F-Boy Island: Is It The Most Feminist Show On Television?

Let’s be real, FBoy Island was way better than most of us ever thought it would be. This HBO dating series places all the power in the hands of women. Set in the Cayman Islands, three women, Sarah Emig, CJ Franco, and Nakia Renee, struggle to find love amongst 24 men. Twelve of these guys are self-proclaimed bad boys, while the other 12  consider themselves to be “good guys.” On their journey to finding love while stranded on this beautiful island, the ladies had to use their intuition to figure out the good guys from the trash ones and which of the contestants were only it for the $100,000 cash prize! While the dating series had its fair share of drama, deceit, and steamy love scenes, what stood out most to viewers is that the show’s culture. Viewers are calling FBoy Island one of the most feminist dating shows in the genre, which is quite refreshing. Here few ways FBoy Island was rooted in “girl power”:

There Was A Sisterhood Amongst The Three Contestants

With their friends and families thousands of miles away, the ladies forged an alliance to help them weed through the group of FBoys. They confided in each other throughout the show and were even a shoulder to cry on when things got tough. All’s fair in love and war, right? Surprisingly, this wasn’t Sara’s, CJ’s, or Nakia’s approach to dating on the show. Although there were more than enough guys to go around for the girls, there weren’t any complicated love triangles that affected the bonded the ladies forged. According to Sara, one of the stars of the dating series, there was this unspoken rule that if one of them was interested in a guy, he was off-limits to the other. As independent and strong women, they were determined not to let the men affect their relationship with each other. The idea of fighting with each other over a guy was something they just weren’t willing to entertain.
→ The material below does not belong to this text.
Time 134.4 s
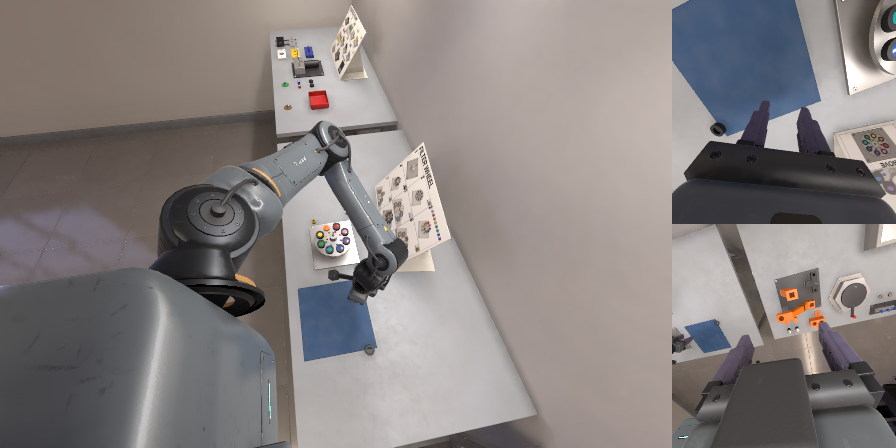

The Host Was A Strong Role Model

The HBO Max dating series was executive produced and hosted by comedian Nikki Glaser, who played a major role in helping the ladies figure out which of the guys was actually there to make a romantic connection. Although, as the host, Nikii had to stay neutral, she showed her support of the ladies in unexpected ways. When she couldn’t talk to the ladies, she would slip them encouraging notes. In an interview with Esquire magazine, Glasser says, “I truly cared about the girls and was really invested in them making the right decisions.” Nikki also mentioned in the interview that she was ten years older than all of the ladies and probably had a bit more experience dealing with boys. Although her advice wasn’t always the best, she had their backs and did her best to help them navigate the dating scene on the island.

The Women Have The Power

From the very first episode, it’s clear that on FBoy Island, it’s a “woman’s world and the men are just living it.” Nikki opens the show letting the guys know that the women will determine their fate. Putting the power of choice in the hands of the leading ladies frees the women from societal constraints of the male ego. For once, the men are forced to compete and prove their undying love. Guys found out to be FBoys are cast-off to “Limbro,” a bamboo structure with burlaps sacks, and hay for a bed. When in Limbro, the guys have to fend for themselves in slightly undesirable conditions. There’s nothing that says “women empowerment” more than getting revenge on an FBoy for wasting your time.

The Ladies Rely On Their Experience To Help Them Pick The Right Guy

During the show, the leading ladies had to rely on their intuition and years of experience in the dating field to sort through the fake confessions of love, cringe-worthy encounters, and good guys who actually turned out to be FBoys. The constant emotional ups and downs were enough to make any woman call it quits. For the most part, the ladies had great FBoy radar, and they were eventually able to cut off the guys that weren’t good for them. It was quite refreshing to watch a female-centered dating series where the ladies didn’t fall in love overnight, and they didn’t get foolishly blinded by the guys’ charm. Instead, they remained strong, confident, and were capable of making firm decisions. We enjoyed most about this show because it wasn’t just centered around the ladies dating experiences but also put the spotlight on female camaraderie. It didn’t feel like a competition between women. In actuality, the women tried their best to help each other find their perfect match.